Needs to be thought through. If a click is enough it's always a security risk. XSRF could maybe be a problem there. At the very least entering the pwd again should be required.

by marketplace i mean something like digital goods store that nxt has. a blockchain digital marketplace.

We could extend this digital signature thing to also signing files, encrypting text/files/data with someone elses public key, and decrypting data with my own secret key.
So if someone wants to send me a large file and knows my nem address, he can encrypt it, send it over unsecure channel, dropbox or whatever and only i with my passphrase can decrypt it.
Would be an awesome feature ( in my view ) to have this in NCC in a simple gui, and all of the hardcore crypto stuff is already implemented anyway.

We could extend this digital signature thing to also signing files, encrypting text/files/data with someone elses public key, and decrypting data with my own secret key.
So if someone wants to send me a large file and knows my nem address, he can encrypt it, send it over unsecure channel, dropbox or whatever and only i with my passphrase can decrypt it.
Would be an awesome feature ( in my view ) to have this in NCC in a simple gui, and all of the hardcore crypto stuff is already implemented anyway.

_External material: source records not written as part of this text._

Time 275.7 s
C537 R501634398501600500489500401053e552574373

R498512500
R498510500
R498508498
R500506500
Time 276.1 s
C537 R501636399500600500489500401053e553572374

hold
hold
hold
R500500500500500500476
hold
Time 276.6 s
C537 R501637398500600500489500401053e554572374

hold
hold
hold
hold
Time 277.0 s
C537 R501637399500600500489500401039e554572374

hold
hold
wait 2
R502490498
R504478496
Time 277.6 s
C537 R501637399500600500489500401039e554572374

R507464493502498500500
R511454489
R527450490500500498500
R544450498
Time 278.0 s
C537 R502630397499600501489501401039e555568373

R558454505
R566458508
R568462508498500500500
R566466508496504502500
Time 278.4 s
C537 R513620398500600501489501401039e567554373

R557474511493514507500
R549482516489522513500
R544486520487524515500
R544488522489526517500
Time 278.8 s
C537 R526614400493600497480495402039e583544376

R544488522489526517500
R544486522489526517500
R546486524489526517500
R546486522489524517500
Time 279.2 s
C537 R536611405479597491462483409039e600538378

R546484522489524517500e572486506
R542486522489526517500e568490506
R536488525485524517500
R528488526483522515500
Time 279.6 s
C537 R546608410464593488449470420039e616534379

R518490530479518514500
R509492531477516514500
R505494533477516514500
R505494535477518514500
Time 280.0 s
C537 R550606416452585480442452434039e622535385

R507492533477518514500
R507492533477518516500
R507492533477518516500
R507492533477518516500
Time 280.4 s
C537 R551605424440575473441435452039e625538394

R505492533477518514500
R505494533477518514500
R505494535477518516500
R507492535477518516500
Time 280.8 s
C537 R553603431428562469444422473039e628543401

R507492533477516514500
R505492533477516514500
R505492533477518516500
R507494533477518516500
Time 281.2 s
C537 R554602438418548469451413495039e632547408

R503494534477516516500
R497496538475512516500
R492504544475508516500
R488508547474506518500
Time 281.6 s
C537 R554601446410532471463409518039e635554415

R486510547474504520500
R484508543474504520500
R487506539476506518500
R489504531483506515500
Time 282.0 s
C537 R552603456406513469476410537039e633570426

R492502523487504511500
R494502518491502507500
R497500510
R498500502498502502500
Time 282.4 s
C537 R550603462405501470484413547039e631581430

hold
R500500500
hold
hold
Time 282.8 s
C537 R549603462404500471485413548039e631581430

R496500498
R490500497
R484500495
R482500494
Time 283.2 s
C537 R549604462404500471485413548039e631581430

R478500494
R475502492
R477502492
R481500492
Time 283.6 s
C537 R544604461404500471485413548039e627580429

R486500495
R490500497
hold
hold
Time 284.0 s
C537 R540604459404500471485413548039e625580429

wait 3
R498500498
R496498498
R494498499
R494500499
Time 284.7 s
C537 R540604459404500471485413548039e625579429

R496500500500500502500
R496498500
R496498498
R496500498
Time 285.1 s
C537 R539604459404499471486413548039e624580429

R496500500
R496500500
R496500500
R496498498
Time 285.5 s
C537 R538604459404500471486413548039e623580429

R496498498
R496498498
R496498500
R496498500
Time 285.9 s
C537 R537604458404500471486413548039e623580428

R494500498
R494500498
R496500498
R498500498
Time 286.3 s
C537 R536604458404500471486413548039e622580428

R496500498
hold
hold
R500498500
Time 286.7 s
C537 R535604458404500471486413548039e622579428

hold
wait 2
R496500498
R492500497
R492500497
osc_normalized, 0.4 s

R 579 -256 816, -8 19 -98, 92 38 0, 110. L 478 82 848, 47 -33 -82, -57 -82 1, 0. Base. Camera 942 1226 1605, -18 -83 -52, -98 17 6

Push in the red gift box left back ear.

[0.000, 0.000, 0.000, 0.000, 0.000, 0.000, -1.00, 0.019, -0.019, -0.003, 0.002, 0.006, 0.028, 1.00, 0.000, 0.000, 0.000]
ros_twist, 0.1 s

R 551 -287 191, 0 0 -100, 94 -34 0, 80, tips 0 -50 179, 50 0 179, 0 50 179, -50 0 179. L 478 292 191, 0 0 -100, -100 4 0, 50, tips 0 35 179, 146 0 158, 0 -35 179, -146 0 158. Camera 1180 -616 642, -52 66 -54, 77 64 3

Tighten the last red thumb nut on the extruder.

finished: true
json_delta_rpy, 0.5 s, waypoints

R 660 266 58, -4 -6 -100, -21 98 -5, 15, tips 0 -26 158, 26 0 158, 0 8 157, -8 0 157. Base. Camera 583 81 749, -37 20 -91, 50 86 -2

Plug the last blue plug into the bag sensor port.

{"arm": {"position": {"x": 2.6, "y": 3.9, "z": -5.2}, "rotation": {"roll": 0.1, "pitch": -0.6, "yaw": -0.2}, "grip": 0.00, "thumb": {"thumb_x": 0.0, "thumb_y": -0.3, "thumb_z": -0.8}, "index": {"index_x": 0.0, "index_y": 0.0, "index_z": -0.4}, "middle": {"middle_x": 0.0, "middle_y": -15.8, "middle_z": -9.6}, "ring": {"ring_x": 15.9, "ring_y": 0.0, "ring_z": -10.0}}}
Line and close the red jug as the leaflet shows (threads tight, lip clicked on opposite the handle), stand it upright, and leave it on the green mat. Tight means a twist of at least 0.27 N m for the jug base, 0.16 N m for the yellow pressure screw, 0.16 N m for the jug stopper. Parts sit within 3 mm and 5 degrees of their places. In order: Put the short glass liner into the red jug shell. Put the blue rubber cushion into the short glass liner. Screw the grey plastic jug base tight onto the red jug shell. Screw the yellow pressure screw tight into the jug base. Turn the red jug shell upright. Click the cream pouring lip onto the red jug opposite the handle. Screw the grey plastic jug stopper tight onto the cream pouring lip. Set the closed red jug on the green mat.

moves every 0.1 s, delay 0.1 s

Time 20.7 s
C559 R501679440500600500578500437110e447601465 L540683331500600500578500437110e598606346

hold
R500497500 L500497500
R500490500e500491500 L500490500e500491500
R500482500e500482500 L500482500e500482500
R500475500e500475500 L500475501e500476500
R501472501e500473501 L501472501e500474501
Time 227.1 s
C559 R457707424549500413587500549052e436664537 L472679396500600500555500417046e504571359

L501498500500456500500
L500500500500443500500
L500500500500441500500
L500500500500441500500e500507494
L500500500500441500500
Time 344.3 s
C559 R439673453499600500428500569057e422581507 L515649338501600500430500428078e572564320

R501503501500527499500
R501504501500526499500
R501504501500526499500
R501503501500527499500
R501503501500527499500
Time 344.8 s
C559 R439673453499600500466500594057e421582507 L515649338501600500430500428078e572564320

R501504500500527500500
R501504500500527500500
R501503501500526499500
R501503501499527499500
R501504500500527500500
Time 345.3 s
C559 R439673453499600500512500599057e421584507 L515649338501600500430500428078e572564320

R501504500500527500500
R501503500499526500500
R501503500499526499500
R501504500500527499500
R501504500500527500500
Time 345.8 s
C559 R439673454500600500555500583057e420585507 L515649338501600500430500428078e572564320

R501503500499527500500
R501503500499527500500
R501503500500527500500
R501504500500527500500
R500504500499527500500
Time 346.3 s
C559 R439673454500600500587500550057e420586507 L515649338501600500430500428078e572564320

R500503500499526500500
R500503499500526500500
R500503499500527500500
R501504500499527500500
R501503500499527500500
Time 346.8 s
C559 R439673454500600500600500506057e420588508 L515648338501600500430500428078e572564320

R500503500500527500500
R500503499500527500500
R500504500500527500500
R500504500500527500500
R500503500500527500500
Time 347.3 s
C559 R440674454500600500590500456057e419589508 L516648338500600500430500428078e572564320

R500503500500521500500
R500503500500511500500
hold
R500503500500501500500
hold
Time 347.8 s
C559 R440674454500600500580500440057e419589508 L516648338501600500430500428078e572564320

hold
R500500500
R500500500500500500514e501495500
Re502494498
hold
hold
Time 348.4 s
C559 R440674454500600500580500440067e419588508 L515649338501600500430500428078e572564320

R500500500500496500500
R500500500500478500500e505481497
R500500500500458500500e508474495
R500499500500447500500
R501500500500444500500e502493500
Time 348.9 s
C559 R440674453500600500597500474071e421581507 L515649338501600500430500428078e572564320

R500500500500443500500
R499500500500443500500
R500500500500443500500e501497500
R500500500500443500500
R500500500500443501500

This is a possibility. I am glad people are beginning to work on thinking what's nxt, I mean NEM.  ;D

by marketplace i mean something like digital goods store that nxt has. a blockchain digital marketplace.

I still think it should be user initiated, not provider initiated. I am not sure, honestly, but I believe it should  not be just a "click" at the provider's website. It doesn't make sense, security wise.

Edit: I would do it this way. Click on the "subscribe" button, Provider account key pops up. User copies address and launches its wallet. Paste the address and send off in the transaction menu. Copies transaction ID and fills in the form in the provider menu and press submit. Done!

Round about way, but sure to be more secure.